Different WGA methods used in the current study can also be an potential reasons for the different clinical outcomes (MDA for SNP-PGT-A and MALBAC for NGS-PGT-A). MALBAC was found to have a higher genomic coverage, level of specificity, uniformity and reproducibility than MDA in single cell sequencing [27]. However, low-coverage sequencing data reads, as few as 0.1 million, were shown to be able to identify all types of aneuploidy accurately [28]. In addition, recent study found that MALBAC had a higher success rates in detecting all the copy number variants compared with MDA at the single-cell level. While, when five or more cells were used as template, these two methods did not differ significantly [29]. Considering five to ten biopsy cells were used in this study, we hypothesis the effects of different WGA methods on clinical outcomes may not be the main cause of different clinical outcomes observed between MDA-SNP-PGT-A and MALBAC-NGS-PGT-A groups. However, one major limitation of the current study might be that our study cohort was retrospectively established, leaving potential confounding factors un-estimated. A prospective, multi-center randomly controlled study is in need to increase the solidity of our conclusions. Additionally, there are 29 couples still waiting for embryo transfer and 15 couples with ongoing pregnancy, we are unable to obtain the complete pregnancy outcomes and healthy baby rate. This represents a minor limitation of this study, but the relatively large study cohort might alleviate the effects of this limitation exerted on our research conclusions.

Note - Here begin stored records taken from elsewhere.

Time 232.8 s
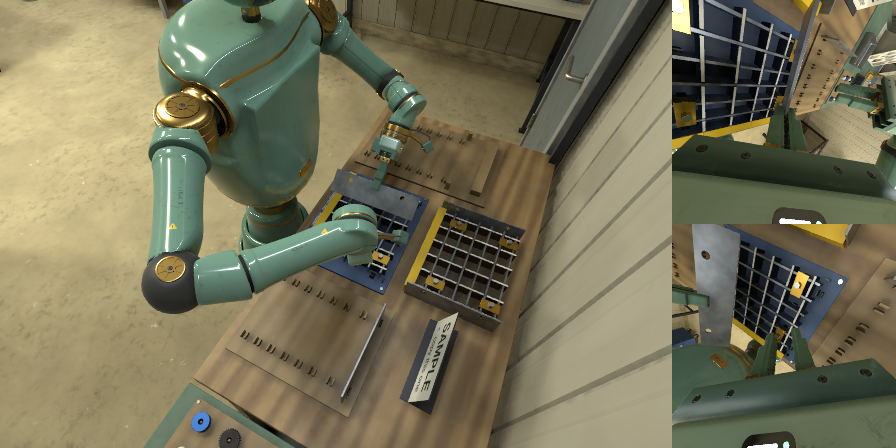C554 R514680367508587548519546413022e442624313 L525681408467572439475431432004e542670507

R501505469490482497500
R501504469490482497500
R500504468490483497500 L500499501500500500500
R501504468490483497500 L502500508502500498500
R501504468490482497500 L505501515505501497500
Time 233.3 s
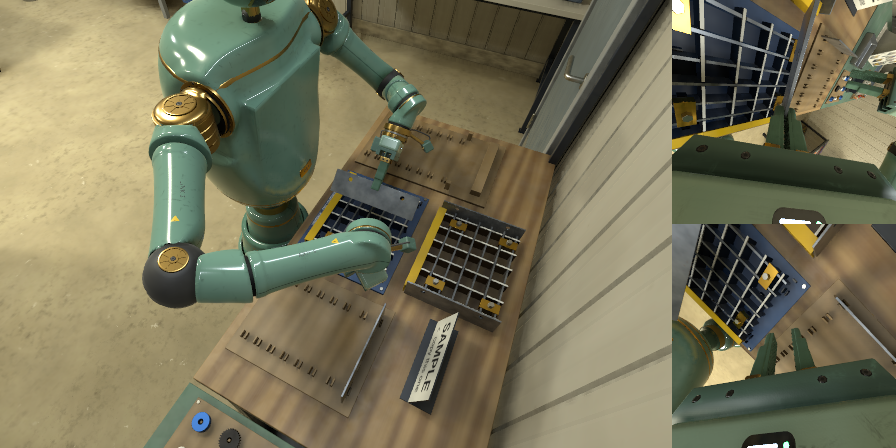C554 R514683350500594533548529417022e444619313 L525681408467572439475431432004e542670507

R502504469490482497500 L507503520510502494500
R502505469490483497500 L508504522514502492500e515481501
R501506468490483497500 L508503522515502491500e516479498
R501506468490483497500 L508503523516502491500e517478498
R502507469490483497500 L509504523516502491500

Based on the better clinical outcomes indicated in this study, and the continuously decreasing cost of NGS, it is anticipated that NGS will play an important role in PGT-A therapy. The current study is the largest one to date in evaluating MALBAC-NGS-PGT-A clinical outcomes. Our subsequent efforts will be directed at testing the difference in diagnostic accuracy between NGS and SNP array in detecting chromosomal abnormalities in biopsied embryos.

Conclusion

This is the largest study reporting the extensive application of NGS-based PGT-A and comparing the clinical outcomes of MALBAC-NGS-PGT-A and MDA-SNP-PGT-A. The results provide further evidence supporting the wider use of NGS in PGT-A, not only for its lower cost but also for its better clinical outcomes.